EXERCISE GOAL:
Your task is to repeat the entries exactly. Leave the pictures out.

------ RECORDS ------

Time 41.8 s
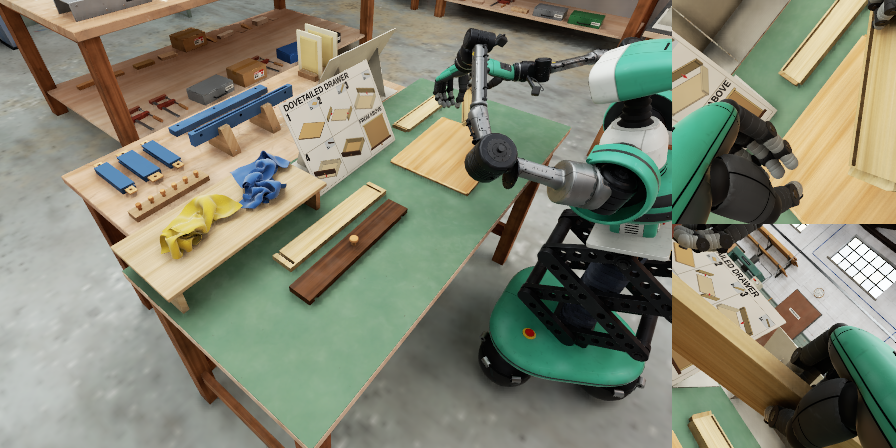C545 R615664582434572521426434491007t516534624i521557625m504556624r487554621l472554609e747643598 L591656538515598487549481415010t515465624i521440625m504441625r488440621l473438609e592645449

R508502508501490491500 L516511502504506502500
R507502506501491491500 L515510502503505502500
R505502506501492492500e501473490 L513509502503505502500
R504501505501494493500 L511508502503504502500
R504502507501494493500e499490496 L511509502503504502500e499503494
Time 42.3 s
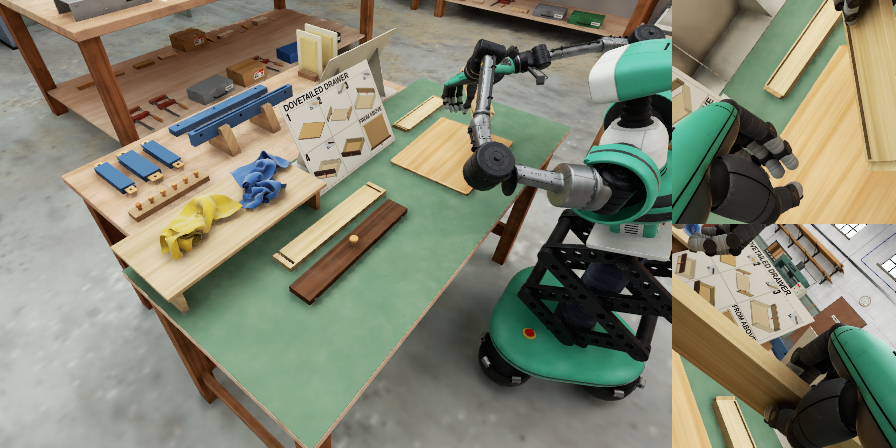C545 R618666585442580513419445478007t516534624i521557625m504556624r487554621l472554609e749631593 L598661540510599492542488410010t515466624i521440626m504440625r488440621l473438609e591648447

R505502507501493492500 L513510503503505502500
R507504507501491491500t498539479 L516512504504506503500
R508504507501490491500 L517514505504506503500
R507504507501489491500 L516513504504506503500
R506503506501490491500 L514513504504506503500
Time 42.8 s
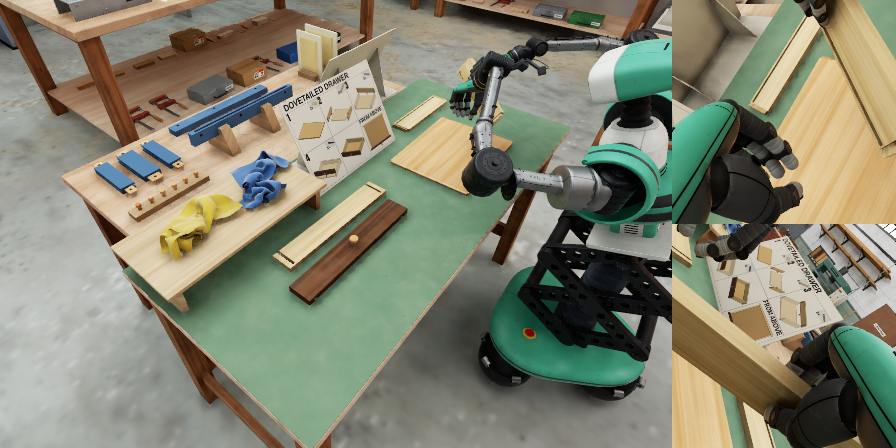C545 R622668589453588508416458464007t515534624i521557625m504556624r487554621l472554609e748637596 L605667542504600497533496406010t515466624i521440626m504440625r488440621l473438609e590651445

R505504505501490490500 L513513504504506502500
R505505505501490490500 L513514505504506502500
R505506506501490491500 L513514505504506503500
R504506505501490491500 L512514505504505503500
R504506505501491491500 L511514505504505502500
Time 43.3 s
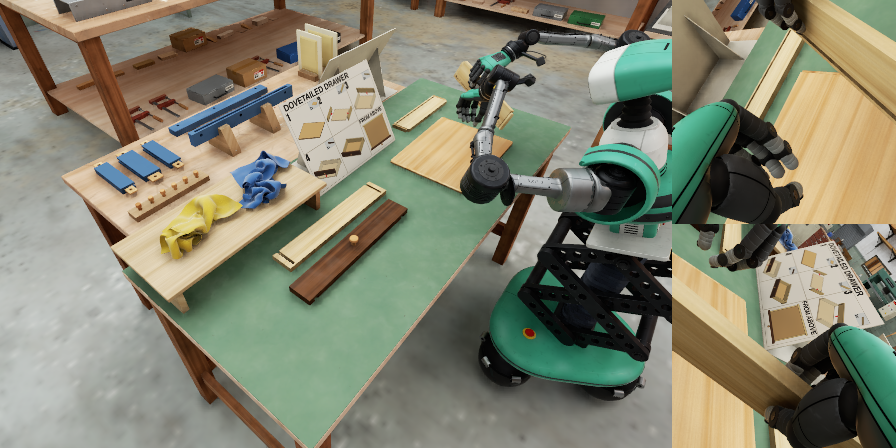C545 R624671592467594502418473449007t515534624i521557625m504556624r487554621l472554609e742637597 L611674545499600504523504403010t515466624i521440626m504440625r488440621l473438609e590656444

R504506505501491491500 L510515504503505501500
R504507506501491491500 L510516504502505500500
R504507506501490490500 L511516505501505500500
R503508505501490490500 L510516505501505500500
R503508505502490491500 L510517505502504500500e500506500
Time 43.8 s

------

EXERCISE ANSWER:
Time 41.8 s
C545 R615664582434572521426434491007t516534624i521557625m504556624r487554621l472554609e747643598 L591656538515598487549481415010t515465624i521440625m504441625r488440621l473438609e592645449

R508502508501490491500 L516511502504506502500
R507502506501491491500 L515510502503505502500
R505502506501492492500e501473490 L513509502503505502500
R504501505501494493500 L511508502503504502500
R504502507501494493500e499490496 L511509502503504502500e499503494
Time 42.3 s
C545 R618666585442580513419445478007t516534624i521557625m504556624r487554621l472554609e749631593 L598661540510599492542488410010t515466624i521440626m504440625r488440621l473438609e591648447

R505502507501493492500 L513510503503505502500
R507504507501491491500t498539479 L516512504504506503500
R508504507501490491500 L517514505504506503500
R507504507501489491500 L516513504504506503500
R506503506501490491500 L514513504504506503500
Time 42.8 s
C545 R622668589453588508416458464007t515534624i521557625m504556624r487554621l472554609e748637596 L605667542504600497533496406010t515466624i521440626m504440625r488440621l473438609e590651445

R505504505501490490500 L513513504504506502500
R505505505501490490500 L513514505504506502500
R505506506501490491500 L513514505504506503500
R504506505501490491500 L512514505504505503500
R504506505501491491500 L511514505504505502500
Time 43.3 s
C545 R624671592467594502418473449007t515534624i521557625m504556624r487554621l472554609e742637597 L611674545499600504523504403010t515466624i521440626m504440625r488440621l473438609e590656444

R504506505501491491500 L510515504503505501500
R504507506501491491500 L510516504502505500500
R504507506501490490500 L511516505501505500500
R503508505501490490500 L510516505501505500500
R503508505502490491500 L510517505502504500500e500506500
Time 43.8 s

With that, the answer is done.